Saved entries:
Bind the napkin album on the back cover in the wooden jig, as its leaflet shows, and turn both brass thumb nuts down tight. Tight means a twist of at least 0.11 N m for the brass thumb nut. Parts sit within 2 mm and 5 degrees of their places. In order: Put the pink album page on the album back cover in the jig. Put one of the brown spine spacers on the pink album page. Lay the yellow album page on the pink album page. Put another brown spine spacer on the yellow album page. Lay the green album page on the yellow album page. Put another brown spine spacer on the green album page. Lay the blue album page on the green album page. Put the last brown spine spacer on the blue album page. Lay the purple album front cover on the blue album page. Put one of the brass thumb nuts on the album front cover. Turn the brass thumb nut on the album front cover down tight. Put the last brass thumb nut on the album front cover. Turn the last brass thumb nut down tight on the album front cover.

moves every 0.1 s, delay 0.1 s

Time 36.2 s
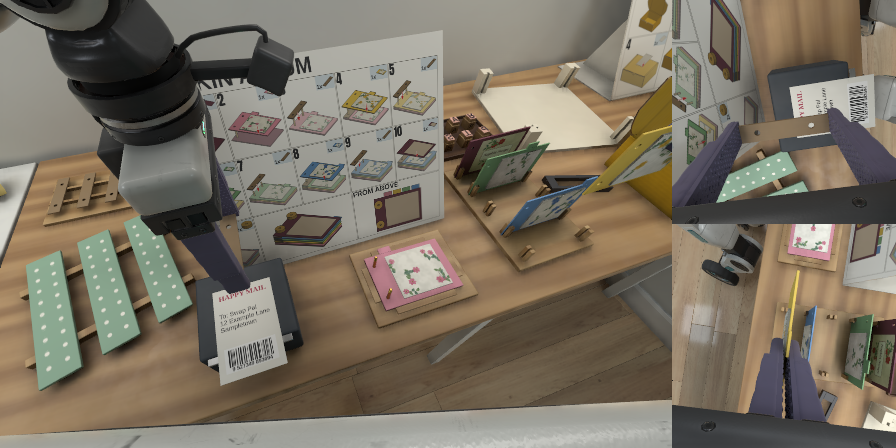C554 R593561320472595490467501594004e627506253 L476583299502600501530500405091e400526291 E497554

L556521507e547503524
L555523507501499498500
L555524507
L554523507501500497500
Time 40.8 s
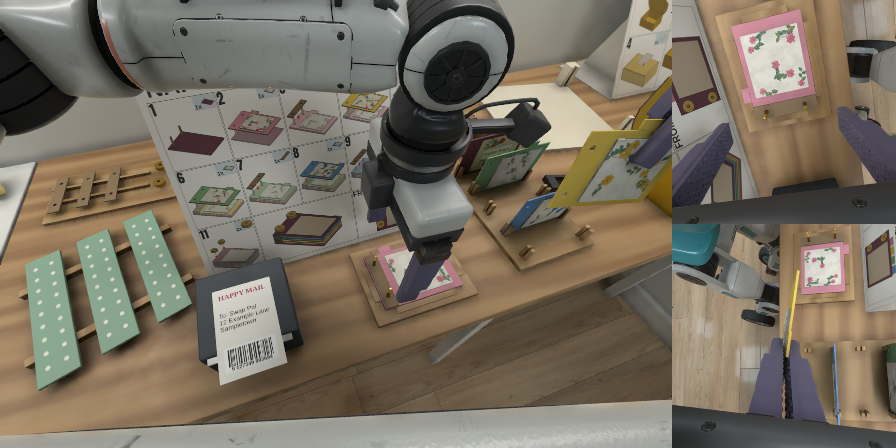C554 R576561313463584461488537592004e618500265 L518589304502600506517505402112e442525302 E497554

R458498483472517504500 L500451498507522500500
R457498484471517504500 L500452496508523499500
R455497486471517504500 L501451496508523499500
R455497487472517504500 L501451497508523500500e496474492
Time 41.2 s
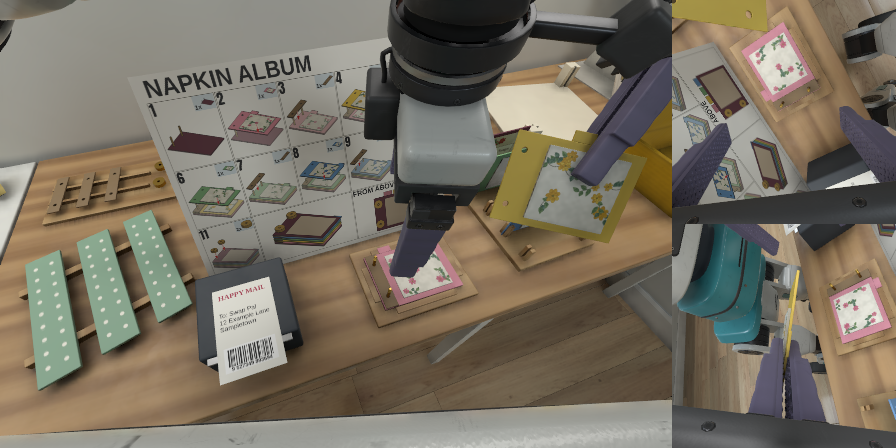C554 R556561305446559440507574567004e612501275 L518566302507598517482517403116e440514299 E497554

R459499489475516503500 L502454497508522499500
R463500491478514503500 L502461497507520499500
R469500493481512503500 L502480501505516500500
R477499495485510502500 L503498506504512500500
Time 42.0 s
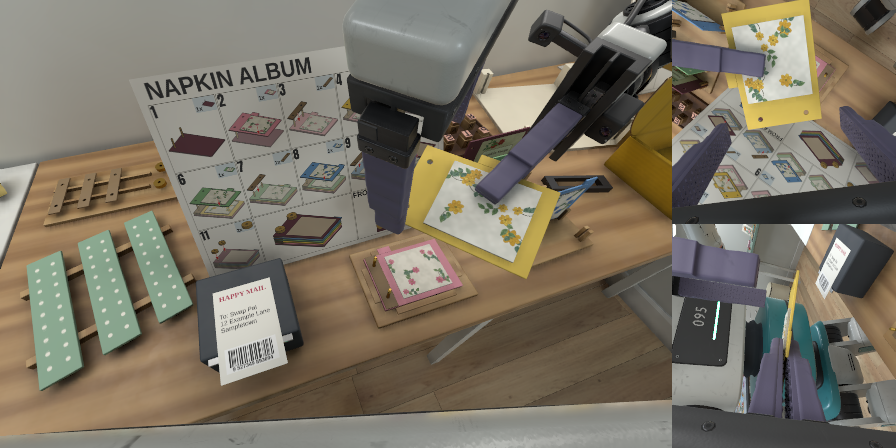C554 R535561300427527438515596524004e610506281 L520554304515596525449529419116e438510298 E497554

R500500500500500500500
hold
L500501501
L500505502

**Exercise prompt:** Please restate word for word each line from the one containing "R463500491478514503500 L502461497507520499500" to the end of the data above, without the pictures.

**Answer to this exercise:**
R463500491478514503500 L502461497507520499500
R469500493481512503500 L502480501505516500500
R477499495485510502500 L503498506504512500500
Time 42.0 s
C554 R535561300427527438515596524004e610506281 L520554304515596525449529419116e438510298 E497554

R500500500500500500500
hold
L500501501
L500505502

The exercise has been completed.